Petition: Internet - Neutrale Datenübermittlung im Internet

Petition: Internet - Neutrale Datenübermittlung im Internet
Sie haben erfolgreich die Petition Internet - Neutrale Datenübermittlung im Internet mitgezeichnet. Ihre Stimme wurde vom System unter der Mitzeichnungsnummer 1492 erfasst.

 

Erst 1492 Leute, die diese Petition mitgezeichnet haben? Das ist zuwenig, denn es geht um nichts weniger als die Netzneutralität:

Durch eine gesetzliche Verankerung der Netzneutralität soll ein freies und offenes Internet sichergestellt werden!

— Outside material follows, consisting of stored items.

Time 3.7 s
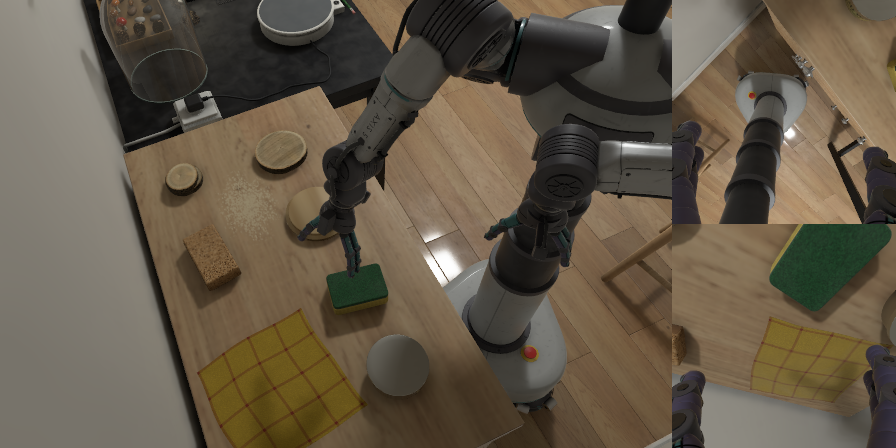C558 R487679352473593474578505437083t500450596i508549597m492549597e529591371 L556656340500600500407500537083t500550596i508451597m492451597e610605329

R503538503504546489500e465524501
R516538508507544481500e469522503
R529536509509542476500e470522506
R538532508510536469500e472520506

Alle Daten sollen gleich behandelt werden, kein Anbieter sollte in den Netzen "Vorfahrt" vor anderen bekommen, kein Infrastrukturanbieter einzelne Kunden für Vorzugsbehandlungen zur Kasse bitten. 

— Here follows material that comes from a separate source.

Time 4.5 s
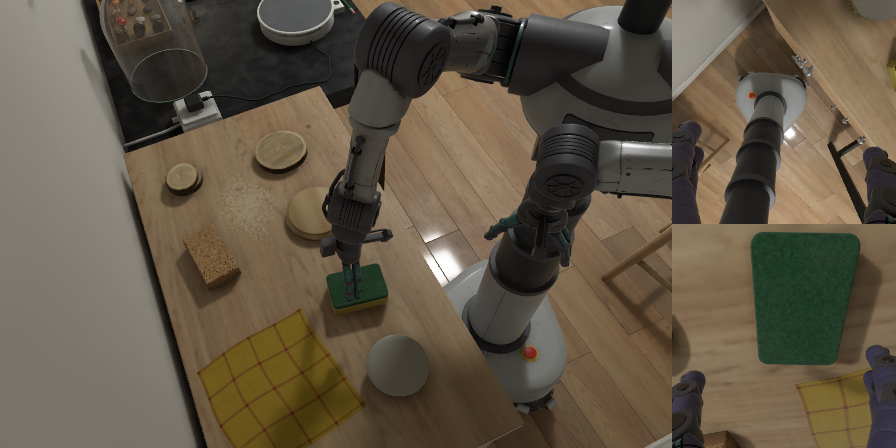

Netzneutralität sichert somit den Zugang zu Wissen und Informationen für alle, unabhängig von Herkunft, Aufenthaltsort, Einkommen, sozialer Schicht und ökonomischer Leistungsfähigkeit.


Die Initiatoren sehen mit einem möglichen Ende der Netzneutralität 

eine ganz erhebliche Gefahr für die digitale Gleichberechtigung und Teilhabe in Deutschland, Europa und der Welt. (aus der Begründung der Petition).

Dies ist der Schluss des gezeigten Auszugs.